Elaine entró trayendo el té. Su cuerpo de huesos grandes andaba torpe e hizo un buen ruido al dejar la bandeja sobre la mesita de café.
Willis la observó con disimulo. Era un manojo de nervios. Empezó a servir el té, y cuando por fin terminó y se sentó, era como si hubiera corrido la maratón de Londres. Trató de calmarse.
Willis se dirigió directamente a ella.
—Veamos, señora, el 2 de diciembre de 1989, que era sábado, parece ser que su marido estuvo con usted en casa toda la noche, ¿es así?
Elaine asintió.
—No sale prácticamente nunca por las noches.
—Entiendo. Entonces, el 23 de diciembre, que era sábado, ¿estuvo también con usted en casa?
—Sí.
—Y durante la Nochevieja, ¿estuvieron juntos en casa?
—Sí. No. En realidad, él estaba en cama con una gripe tremenda. Yo me fui sola a una fiesta en casa de una amiga. George estaba demasiado enfermo para salir de casa.
Elaine se dio cuenta de que tartamudeaba.
Willis y Hemmings la observaban a dúo. Parecía que le temblaba hasta el pelo rojo.
Willis sonrió y cerró su cuaderno.
—Pues eso es todo. Siento mucho molestarlos, pero seguro que lo comprenden.
—Por supuesto. —George ya estaba otra vez recuperado. Notó una risita formándosele en la garganta, justo a punto de estallar. Menudos tontos. Tontos completos. Tragó saliva con fuerza. La risita la tenía ya casi en el velo del paladar.
—¿Les gustaría otra taza de té, caballeros?
Hemmings estaba a punto de decir que sí cuando Willis declinó el ofrecimiento. George sonrió al más joven de los dos. Hemmings le devolvió la sonrisa. Elaine los miraba. ¿Eran imaginaciones suyas o George se estaba riendo de ellos? Últimamente cada vez tenía más y más la impresión de que George era un tanto distinto.

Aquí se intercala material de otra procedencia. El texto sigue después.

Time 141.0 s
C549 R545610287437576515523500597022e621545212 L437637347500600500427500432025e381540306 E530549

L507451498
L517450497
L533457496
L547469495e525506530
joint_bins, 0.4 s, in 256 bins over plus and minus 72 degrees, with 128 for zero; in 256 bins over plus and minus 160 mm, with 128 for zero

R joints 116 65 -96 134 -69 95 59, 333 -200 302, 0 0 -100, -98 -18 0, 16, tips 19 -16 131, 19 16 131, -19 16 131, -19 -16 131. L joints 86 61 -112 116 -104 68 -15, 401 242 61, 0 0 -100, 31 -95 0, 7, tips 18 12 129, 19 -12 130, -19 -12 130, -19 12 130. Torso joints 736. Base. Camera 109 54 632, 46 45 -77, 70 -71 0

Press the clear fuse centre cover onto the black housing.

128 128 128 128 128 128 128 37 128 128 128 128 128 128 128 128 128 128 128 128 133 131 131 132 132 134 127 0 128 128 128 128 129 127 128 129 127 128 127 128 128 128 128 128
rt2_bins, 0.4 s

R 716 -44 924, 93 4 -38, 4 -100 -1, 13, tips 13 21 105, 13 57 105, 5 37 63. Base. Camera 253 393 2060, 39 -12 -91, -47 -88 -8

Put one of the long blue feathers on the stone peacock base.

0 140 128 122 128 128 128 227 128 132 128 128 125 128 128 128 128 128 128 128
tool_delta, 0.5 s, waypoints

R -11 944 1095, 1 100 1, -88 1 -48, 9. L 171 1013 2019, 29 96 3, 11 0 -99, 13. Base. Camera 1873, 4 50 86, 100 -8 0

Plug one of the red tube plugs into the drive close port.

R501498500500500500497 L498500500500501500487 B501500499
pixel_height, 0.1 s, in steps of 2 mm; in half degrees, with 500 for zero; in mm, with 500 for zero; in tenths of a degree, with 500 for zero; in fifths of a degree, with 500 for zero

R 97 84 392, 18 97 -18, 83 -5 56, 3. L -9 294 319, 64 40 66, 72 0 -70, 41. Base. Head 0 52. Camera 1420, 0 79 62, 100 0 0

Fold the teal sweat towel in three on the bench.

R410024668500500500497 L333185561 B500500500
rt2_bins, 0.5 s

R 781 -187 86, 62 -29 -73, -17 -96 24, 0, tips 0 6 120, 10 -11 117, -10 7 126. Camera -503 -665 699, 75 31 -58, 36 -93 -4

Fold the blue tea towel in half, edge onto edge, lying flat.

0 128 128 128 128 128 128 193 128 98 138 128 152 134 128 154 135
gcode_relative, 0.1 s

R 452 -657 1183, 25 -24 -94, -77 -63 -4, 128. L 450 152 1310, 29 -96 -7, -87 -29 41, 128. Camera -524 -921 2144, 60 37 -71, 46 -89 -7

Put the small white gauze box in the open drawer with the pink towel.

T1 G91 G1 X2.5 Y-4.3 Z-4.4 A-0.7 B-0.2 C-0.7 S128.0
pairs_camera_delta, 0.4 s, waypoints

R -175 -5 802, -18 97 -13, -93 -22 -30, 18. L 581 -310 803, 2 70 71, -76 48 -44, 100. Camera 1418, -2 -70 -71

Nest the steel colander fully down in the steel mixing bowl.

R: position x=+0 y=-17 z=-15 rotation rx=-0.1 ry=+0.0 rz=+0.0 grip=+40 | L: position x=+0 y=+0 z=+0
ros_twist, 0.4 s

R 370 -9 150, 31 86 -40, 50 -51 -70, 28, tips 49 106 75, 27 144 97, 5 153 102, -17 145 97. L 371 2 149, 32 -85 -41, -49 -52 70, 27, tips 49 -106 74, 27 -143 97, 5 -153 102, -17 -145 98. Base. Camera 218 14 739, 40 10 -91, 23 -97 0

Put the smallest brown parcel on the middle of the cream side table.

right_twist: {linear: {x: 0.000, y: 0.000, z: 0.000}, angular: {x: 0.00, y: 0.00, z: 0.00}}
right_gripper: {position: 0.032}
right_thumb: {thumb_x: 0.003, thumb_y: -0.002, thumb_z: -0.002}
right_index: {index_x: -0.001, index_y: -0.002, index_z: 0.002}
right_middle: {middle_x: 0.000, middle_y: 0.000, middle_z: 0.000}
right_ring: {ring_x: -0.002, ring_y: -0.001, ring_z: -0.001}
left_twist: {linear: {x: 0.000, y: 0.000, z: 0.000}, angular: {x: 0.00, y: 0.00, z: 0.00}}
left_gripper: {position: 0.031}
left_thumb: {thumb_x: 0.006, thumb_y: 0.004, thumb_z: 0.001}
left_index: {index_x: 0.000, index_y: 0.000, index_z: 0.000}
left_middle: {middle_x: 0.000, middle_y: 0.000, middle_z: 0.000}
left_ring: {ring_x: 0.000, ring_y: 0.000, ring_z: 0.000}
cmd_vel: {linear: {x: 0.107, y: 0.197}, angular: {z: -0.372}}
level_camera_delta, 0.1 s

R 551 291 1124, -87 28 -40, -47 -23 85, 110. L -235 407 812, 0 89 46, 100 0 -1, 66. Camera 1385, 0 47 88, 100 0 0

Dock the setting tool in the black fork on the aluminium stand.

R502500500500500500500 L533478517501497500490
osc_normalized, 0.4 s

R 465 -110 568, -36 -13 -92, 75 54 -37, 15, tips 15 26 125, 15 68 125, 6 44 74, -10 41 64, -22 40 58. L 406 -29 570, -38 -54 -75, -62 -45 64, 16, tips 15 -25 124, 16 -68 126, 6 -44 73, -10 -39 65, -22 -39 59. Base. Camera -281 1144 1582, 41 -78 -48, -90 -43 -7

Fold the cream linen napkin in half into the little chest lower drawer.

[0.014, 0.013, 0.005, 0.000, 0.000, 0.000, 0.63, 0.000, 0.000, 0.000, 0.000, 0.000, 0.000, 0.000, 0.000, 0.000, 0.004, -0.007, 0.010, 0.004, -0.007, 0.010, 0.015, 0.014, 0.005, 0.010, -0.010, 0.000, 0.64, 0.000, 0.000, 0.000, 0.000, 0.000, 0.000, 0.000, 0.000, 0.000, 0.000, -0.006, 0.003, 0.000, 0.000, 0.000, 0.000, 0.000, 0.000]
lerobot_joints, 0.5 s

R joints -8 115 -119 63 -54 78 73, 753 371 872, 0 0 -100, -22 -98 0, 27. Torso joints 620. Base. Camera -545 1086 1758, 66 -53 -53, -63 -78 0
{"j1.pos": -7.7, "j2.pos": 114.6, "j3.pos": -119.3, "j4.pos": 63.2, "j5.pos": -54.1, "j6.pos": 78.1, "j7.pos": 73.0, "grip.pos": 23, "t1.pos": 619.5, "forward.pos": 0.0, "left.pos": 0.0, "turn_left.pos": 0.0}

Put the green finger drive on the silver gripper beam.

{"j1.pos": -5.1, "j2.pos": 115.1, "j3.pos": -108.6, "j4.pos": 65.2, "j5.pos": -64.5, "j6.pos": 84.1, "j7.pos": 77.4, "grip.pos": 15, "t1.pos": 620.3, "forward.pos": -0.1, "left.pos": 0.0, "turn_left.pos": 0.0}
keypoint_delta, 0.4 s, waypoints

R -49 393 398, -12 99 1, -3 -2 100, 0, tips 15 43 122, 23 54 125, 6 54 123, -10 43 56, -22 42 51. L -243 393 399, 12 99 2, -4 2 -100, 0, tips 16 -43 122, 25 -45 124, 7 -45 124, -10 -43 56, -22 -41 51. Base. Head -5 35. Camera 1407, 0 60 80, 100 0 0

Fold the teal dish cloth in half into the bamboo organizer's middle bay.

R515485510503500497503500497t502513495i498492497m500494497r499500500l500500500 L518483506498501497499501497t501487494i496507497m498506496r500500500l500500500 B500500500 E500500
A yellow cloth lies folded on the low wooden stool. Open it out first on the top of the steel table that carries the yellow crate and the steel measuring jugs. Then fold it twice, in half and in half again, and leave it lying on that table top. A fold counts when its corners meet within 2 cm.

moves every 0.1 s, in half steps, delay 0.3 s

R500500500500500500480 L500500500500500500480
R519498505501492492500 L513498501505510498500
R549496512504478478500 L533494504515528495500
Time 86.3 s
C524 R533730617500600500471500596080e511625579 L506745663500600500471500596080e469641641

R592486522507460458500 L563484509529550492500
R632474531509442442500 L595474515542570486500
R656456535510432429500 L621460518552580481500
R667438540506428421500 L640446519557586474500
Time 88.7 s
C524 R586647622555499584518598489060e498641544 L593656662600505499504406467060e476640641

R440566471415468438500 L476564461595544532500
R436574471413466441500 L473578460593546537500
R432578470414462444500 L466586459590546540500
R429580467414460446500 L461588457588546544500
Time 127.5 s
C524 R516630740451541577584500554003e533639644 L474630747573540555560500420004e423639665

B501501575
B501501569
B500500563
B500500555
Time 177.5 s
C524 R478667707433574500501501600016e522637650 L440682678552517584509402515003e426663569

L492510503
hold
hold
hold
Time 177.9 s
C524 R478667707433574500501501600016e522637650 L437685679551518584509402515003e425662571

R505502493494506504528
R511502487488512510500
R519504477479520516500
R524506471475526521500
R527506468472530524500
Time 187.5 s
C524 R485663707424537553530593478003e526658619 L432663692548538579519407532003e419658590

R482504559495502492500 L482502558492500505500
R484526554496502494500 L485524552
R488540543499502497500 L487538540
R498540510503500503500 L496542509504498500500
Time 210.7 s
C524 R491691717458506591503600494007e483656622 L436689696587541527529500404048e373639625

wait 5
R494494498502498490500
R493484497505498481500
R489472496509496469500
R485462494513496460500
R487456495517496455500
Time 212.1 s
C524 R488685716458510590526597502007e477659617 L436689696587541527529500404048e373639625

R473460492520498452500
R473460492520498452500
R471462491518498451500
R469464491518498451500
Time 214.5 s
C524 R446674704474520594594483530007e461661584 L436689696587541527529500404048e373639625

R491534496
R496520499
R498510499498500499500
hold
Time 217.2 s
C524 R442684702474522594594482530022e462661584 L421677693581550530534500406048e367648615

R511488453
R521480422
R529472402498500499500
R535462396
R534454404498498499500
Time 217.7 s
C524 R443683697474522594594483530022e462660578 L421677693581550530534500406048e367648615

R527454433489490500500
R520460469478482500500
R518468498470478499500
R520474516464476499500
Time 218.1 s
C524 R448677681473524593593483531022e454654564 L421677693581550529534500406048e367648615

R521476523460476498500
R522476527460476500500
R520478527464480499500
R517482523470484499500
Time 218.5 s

Y ahora todo aquello. Eliminándolo de sus investigaciones.
—¿Han encontrado ya a la otra chica? ¿A la que ha desaparecido?
—¿Louise Butler? No, todavía no. Tenemos la esperanza un poco absurda de que se haya ido por ahí con una amiga o con un novio y se ponga en contacto con sus padres. Pero cada día que pasa eso es menos probable.
—Qué terrible —dijo George chasqueando la lengua—. Ese hombre, sea quien sea, debe de ser muy listo. Quiero decir, que tres mujeres asesinadas y ninguna pista. O sea, eso si la otra jovencita ha sido asesinada, naturalmente.
—Cometerá algún error, créame, siempre lo cometen.
—Desde luego.
George sonrió. Siempre lo cometen, ¿eh? Bueno, pues éste no, señor policía sabelotodo. Éste no.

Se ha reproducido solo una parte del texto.